As a little boy, I learned many lessons the hard way, as I’m sure many young children do even today. They say we are born into the world with absolutely nothing and that we spend the rest of our lives accumulating as much of the world’s goods as we can. Sometimes we start the process before we have the means to do so (in an appropriate way). Learning the lessons of honesty can be both a little painful as well as embarrassing even for a small boy. Now, as a very old man, I have little interest in worldly goods. But my mind is still capable of bringing me back to the time that I was so enamored with a “worldly good,” and I accumulated it.
The story of my first accumulation goes something like this: When I was about four years old I was in a dime store (also referred to as 5 & 10 Cent stores) with my mother. They don’t have them anymore, but there was probably one in every town in the 1930s. We affectionately refer to that era as “the olden days.” While my very sweet little, hard-working mother was shopping for thread, needles and buttons (she was a seamstress), I too, was busy doing my own shopping in the toy department. Dime stores carried everything it seemed, and most things they carried cost a dime or less. It so happened that a brightly colored little toy car caught my eye. Because my “resister” hadn’t been taught to resist yet, the car went directly from point A to point B. Point B being my knicker pocket. Knicker won’t mean anything to most people today. Knickers were knee length pants with button down straps going over the shoulders to hold them up. The straps seldom stayed on my shoulders, and I was constantly putting them back on. (Stories from long ago would always go faster if the story teller did not have to stop every so often to explain old words and/or practices.) I had not yet been taught the concept of accumulation with obligation and its counterpart (stealing) and the associated punishment for doing it.

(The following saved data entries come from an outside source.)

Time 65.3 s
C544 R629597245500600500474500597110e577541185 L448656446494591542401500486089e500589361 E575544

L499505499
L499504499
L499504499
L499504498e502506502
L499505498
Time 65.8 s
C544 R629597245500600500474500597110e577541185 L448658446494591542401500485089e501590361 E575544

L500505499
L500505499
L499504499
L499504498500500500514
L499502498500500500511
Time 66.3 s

But curiously, inside my little head or heart, I knew that I should not have taken that little car, there was something that did not feel exactly right about it. But, at that moment, my desire to accumulate was stronger than that feeling.

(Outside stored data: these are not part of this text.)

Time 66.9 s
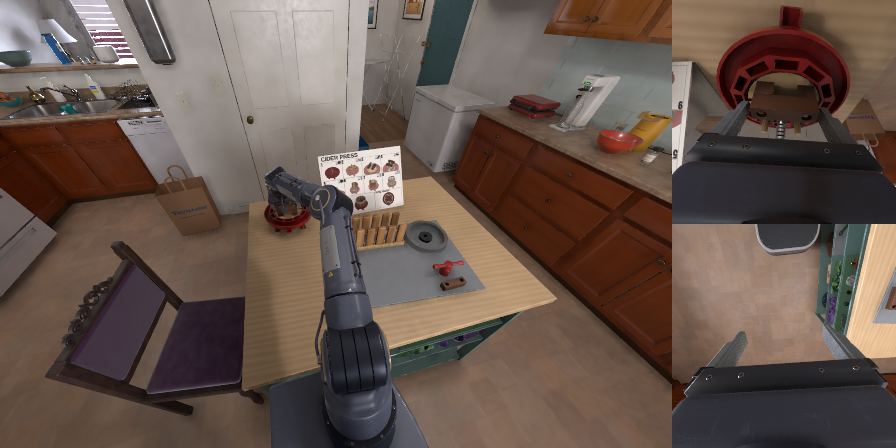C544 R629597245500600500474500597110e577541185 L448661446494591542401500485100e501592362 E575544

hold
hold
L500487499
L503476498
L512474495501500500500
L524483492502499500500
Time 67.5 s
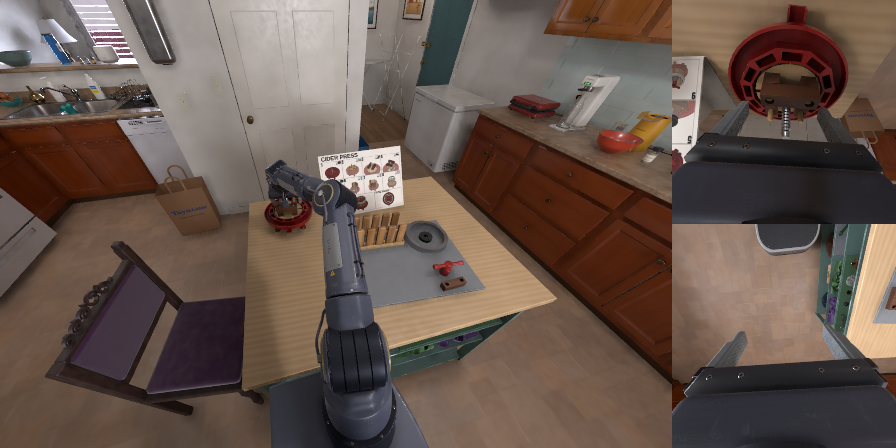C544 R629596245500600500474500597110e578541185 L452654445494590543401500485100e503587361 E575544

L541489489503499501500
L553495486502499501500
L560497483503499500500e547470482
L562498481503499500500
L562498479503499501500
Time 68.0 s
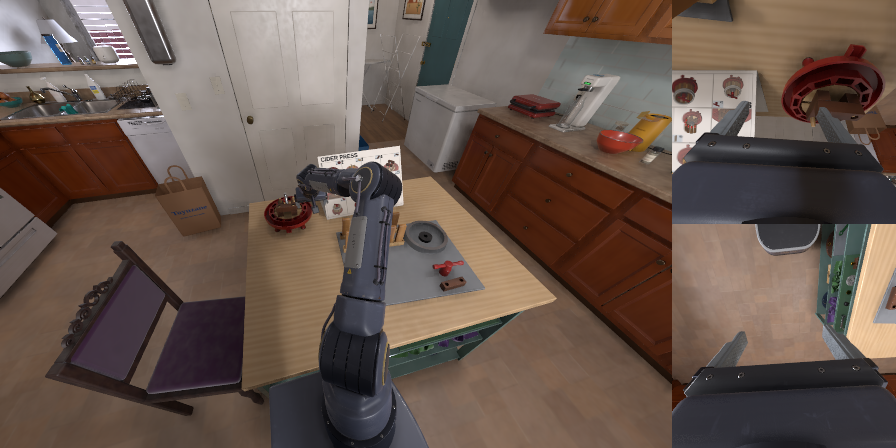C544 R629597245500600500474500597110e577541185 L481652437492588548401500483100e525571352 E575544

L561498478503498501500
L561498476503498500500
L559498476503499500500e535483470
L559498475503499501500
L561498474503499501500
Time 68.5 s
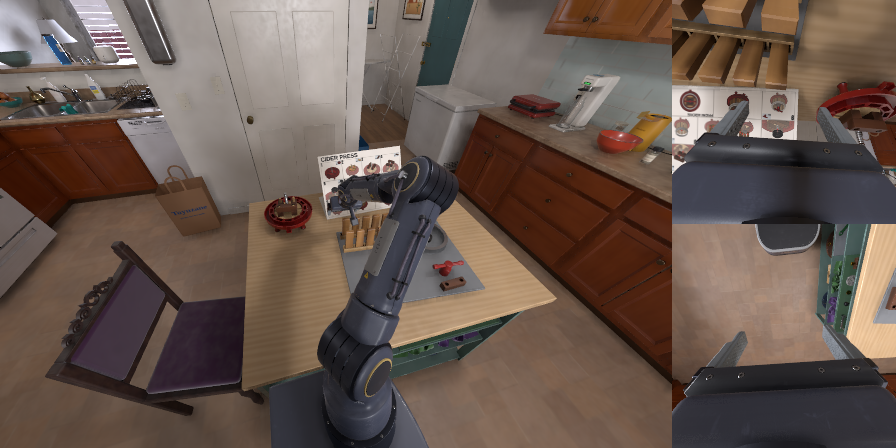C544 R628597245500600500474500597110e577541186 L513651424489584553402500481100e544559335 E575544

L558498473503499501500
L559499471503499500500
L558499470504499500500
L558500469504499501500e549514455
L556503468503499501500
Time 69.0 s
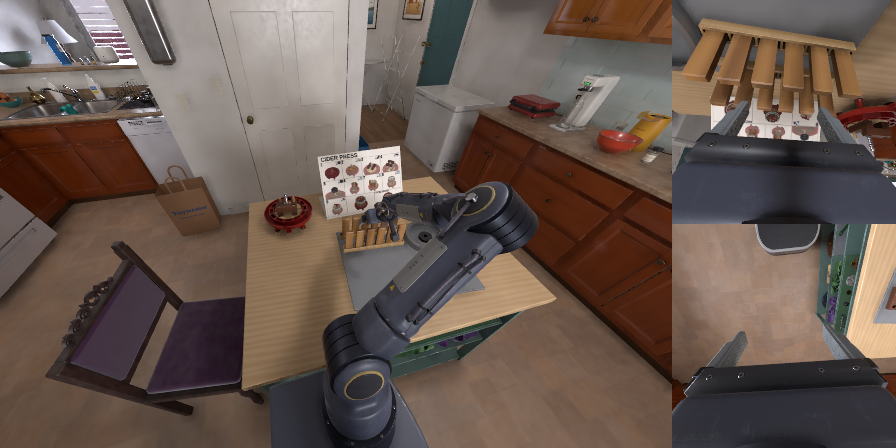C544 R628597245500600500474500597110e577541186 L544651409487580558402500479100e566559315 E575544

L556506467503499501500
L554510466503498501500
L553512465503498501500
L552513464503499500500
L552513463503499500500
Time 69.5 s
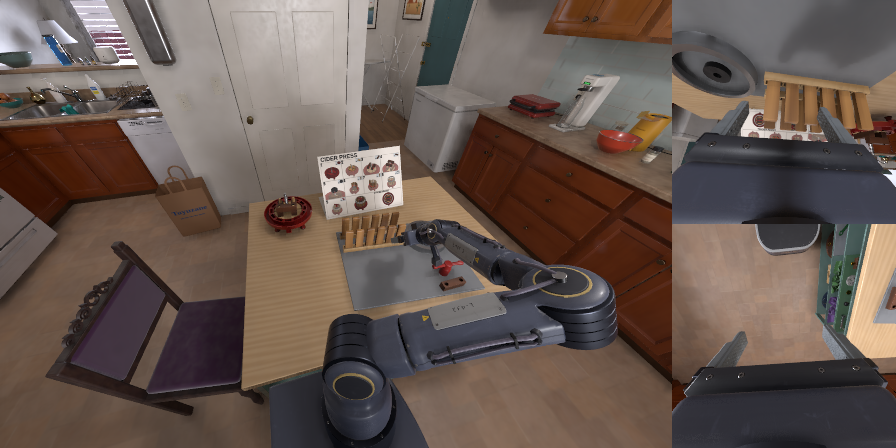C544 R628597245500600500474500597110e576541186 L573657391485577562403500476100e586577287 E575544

It wasn’t very long after we arrived home that I was discovered playing with a new toy, a toy that had not been purchased by anyone in our family. That very afternoon when my Dad arrived home from work, he took his little boy by the hand and with the stolen toy in the other hand, returned to the dime store. He told the store manager that if he would not take the toy back, that he would pay for it. Fortunately, the owner took it back with a few warning words for a scared little boy. I was so embarrassed and thought for sure something terrible would happen to me for what I had done. I had heard of jails and maybe even thought that I might be put in one. This was one of those few times that I got a loving spanking on my little behind and a verbal lesson about honesty later that evening. The end of that story.

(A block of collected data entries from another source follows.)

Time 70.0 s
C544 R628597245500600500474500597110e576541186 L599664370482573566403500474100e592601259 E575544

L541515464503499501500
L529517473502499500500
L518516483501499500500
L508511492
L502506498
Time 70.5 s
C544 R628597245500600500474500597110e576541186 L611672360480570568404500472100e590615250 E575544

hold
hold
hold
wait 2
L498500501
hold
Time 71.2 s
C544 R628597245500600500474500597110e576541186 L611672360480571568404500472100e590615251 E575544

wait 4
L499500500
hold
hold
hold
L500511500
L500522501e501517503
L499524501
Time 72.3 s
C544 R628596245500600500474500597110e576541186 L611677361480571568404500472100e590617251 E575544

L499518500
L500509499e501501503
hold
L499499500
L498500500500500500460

I don’t believe that I was really much different than many other little boys while learning the art of acquisition and accumulation. All the Hanson kids were taught that accumulation of worldly goods came after hard and honest work, although a couple of them had to go through the same embarrassing experience that I did. For example: My firstborn son came home from school with some apples one day, and when queried as to where they came from, he said that he had taken them from a nearby orchard. Though, now as a man, I still remembered exactly how my father dealt with a similar situation. I was a well-trained father in these matters. I took him by the hand and went back to the orchard with the apples that were left and knocked on the door of the owner. It was a very similar experience for him and just as important a teaching experience as the one that I had as a boy. Fathers taking their little ones by the hand back to the store, or to the orchard owner, is probably the best deterrent to a life of dishonest behavior.
The above stories or similar stories could, most likely, have been written by any other father. Can you see how powerful this story would be in the lives of youth, if read generation after generation to little boys and little girls, knowing that it happened first to their very own grandfather? Several of my grandchildren have expressed to me how important my stories have been in shaping their very own lives. I know and can testify of the power of storytelling as the major part of one’s personal history.